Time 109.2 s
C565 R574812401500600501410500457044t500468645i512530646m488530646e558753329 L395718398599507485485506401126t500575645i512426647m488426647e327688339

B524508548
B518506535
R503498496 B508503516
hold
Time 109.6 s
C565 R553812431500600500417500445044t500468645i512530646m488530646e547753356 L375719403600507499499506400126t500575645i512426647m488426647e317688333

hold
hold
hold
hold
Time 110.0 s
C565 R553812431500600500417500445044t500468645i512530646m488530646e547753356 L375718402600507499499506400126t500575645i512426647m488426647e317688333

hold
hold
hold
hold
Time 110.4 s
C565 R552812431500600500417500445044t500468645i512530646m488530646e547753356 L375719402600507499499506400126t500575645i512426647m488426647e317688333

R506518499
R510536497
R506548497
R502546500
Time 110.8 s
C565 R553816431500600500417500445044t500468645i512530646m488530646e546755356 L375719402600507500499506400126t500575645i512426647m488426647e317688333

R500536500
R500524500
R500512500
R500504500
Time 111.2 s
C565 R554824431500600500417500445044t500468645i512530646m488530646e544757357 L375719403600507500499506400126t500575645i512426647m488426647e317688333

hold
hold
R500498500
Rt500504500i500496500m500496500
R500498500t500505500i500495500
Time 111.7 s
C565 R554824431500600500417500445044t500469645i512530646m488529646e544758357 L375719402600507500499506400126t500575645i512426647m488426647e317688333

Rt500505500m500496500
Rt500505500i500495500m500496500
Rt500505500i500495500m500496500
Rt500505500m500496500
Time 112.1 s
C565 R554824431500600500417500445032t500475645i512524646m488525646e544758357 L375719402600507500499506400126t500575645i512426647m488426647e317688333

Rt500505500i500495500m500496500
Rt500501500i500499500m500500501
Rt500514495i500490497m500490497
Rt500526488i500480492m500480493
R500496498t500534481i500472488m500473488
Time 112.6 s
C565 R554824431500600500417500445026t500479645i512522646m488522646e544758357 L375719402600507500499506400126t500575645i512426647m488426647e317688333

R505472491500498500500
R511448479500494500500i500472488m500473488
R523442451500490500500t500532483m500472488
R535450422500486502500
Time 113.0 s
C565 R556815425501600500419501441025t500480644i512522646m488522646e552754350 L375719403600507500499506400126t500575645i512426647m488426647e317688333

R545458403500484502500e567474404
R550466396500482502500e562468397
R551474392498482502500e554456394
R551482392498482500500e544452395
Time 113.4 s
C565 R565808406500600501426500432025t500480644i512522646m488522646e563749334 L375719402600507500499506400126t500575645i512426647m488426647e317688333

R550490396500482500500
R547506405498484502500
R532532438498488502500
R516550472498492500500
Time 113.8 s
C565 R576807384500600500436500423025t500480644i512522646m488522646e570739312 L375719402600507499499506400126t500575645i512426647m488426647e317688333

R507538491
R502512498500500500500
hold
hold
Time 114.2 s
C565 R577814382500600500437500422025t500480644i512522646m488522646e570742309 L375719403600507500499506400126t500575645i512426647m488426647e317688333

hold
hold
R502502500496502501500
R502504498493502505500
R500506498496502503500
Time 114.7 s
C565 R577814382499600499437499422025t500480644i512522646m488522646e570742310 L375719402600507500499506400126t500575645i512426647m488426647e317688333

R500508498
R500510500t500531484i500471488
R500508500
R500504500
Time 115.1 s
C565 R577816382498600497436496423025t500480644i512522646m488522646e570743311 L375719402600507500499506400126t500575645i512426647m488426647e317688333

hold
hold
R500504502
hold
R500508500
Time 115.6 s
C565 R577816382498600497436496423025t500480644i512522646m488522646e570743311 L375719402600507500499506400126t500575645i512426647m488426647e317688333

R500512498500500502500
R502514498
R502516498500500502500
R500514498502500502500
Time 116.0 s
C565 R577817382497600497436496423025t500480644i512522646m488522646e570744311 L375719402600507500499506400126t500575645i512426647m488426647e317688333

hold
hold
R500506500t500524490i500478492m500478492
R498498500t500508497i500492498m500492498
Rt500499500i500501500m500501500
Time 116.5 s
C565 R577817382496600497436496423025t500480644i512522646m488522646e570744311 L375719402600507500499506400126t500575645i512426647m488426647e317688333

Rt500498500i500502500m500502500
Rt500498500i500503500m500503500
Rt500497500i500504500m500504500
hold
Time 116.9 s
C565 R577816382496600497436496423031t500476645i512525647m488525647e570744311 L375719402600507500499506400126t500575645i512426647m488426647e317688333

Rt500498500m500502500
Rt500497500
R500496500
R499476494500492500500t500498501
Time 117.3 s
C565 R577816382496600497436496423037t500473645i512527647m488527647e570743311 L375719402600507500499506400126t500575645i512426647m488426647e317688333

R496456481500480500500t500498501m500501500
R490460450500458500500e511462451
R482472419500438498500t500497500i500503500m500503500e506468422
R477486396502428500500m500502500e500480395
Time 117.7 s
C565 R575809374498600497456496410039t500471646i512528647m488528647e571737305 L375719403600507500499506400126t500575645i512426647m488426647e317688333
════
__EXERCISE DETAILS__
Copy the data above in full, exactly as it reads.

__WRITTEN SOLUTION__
Time 109.2 s
C565 R574812401500600501410500457044t500468645i512530646m488530646e558753329 L395718398599507485485506401126t500575645i512426647m488426647e327688339

B524508548
B518506535
R503498496 B508503516
hold
Time 109.6 s
C565 R553812431500600500417500445044t500468645i512530646m488530646e547753356 L375719403600507499499506400126t500575645i512426647m488426647e317688333

hold
hold
hold
hold
Time 110.0 s
C565 R553812431500600500417500445044t500468645i512530646m488530646e547753356 L375718402600507499499506400126t500575645i512426647m488426647e317688333

hold
hold
hold
hold
Time 110.4 s
C565 R552812431500600500417500445044t500468645i512530646m488530646e547753356 L375719402600507499499506400126t500575645i512426647m488426647e317688333

R506518499
R510536497
R506548497
R502546500
Time 110.8 s
C565 R553816431500600500417500445044t500468645i512530646m488530646e546755356 L375719402600507500499506400126t500575645i512426647m488426647e317688333

R500536500
R500524500
R500512500
R500504500
Time 111.2 s
C565 R554824431500600500417500445044t500468645i512530646m488530646e544757357 L375719403600507500499506400126t500575645i512426647m488426647e317688333

hold
hold
R500498500
Rt500504500i500496500m500496500
R500498500t500505500i500495500
Time 111.7 s
C565 R554824431500600500417500445044t500469645i512530646m488529646e544758357 L375719402600507500499506400126t500575645i512426647m488426647e317688333

Rt500505500m500496500
Rt500505500i500495500m500496500
Rt500505500i500495500m500496500
Rt500505500m500496500
Time 112.1 s
C565 R554824431500600500417500445032t500475645i512524646m488525646e544758357 L375719402600507500499506400126t500575645i512426647m488426647e317688333

Rt500505500i500495500m500496500
Rt500501500i500499500m500500501
Rt500514495i500490497m500490497
Rt500526488i500480492m500480493
R500496498t500534481i500472488m500473488
Time 112.6 s
C565 R554824431500600500417500445026t500479645i512522646m488522646e544758357 L375719402600507500499506400126t500575645i512426647m488426647e317688333

R505472491500498500500
R511448479500494500500i500472488m500473488
R523442451500490500500t500532483m500472488
R535450422500486502500
Time 113.0 s
C565 R556815425501600500419501441025t500480644i512522646m488522646e552754350 L375719403600507500499506400126t500575645i512426647m488426647e317688333

R545458403500484502500e567474404
R550466396500482502500e562468397
R551474392498482502500e554456394
R551482392498482500500e544452395
Time 113.4 s
C565 R565808406500600501426500432025t500480644i512522646m488522646e563749334 L375719402600507500499506400126t500575645i512426647m488426647e317688333

R550490396500482500500
R547506405498484502500
R532532438498488502500
R516550472498492500500
Time 113.8 s
C565 R576807384500600500436500423025t500480644i512522646m488522646e570739312 L375719402600507499499506400126t500575645i512426647m488426647e317688333

R507538491
R502512498500500500500
hold
hold
Time 114.2 s
C565 R577814382500600500437500422025t500480644i512522646m488522646e570742309 L375719403600507500499506400126t500575645i512426647m488426647e317688333

hold
hold
R502502500496502501500
R502504498493502505500
R500506498496502503500
Time 114.7 s
C565 R577814382499600499437499422025t500480644i512522646m488522646e570742310 L375719402600507500499506400126t500575645i512426647m488426647e317688333

R500508498
R500510500t500531484i500471488
R500508500
R500504500
Time 115.1 s
C565 R577816382498600497436496423025t500480644i512522646m488522646e570743311 L375719402600507500499506400126t500575645i512426647m488426647e317688333

hold
hold
R500504502
hold
R500508500
Time 115.6 s
C565 R577816382498600497436496423025t500480644i512522646m488522646e570743311 L375719402600507500499506400126t500575645i512426647m488426647e317688333

R500512498500500502500
R502514498
R502516498500500502500
R500514498502500502500
Time 116.0 s
C565 R577817382497600497436496423025t500480644i512522646m488522646e570744311 L375719402600507500499506400126t500575645i512426647m488426647e317688333

hold
hold
R500506500t500524490i500478492m500478492
R498498500t500508497i500492498m500492498
Rt500499500i500501500m500501500
Time 116.5 s
C565 R577817382496600497436496423025t500480644i512522646m488522646e570744311 L375719402600507500499506400126t500575645i512426647m488426647e317688333

Rt500498500i500502500m500502500
Rt500498500i500503500m500503500
Rt500497500i500504500m500504500
hold
Time 116.9 s
C565 R577816382496600497436496423031t500476645i512525647m488525647e570744311 L375719402600507500499506400126t500575645i512426647m488426647e317688333

Rt500498500m500502500
Rt500497500
R500496500
R499476494500492500500t500498501
Time 117.3 s
C565 R577816382496600497436496423037t500473645i512527647m488527647e570743311 L375719402600507500499506400126t500575645i512426647m488426647e317688333

R496456481500480500500t500498501m500501500
R490460450500458500500e511462451
R482472419500438498500t500497500i500503500m500503500e506468422
R477486396502428500500m500502500e500480395
Time 117.7 s
C565 R575809374498600497456496410039t500471646i512528647m488528647e571737305 L375719403600507500499506400126t500575645i512426647m488426647e317688333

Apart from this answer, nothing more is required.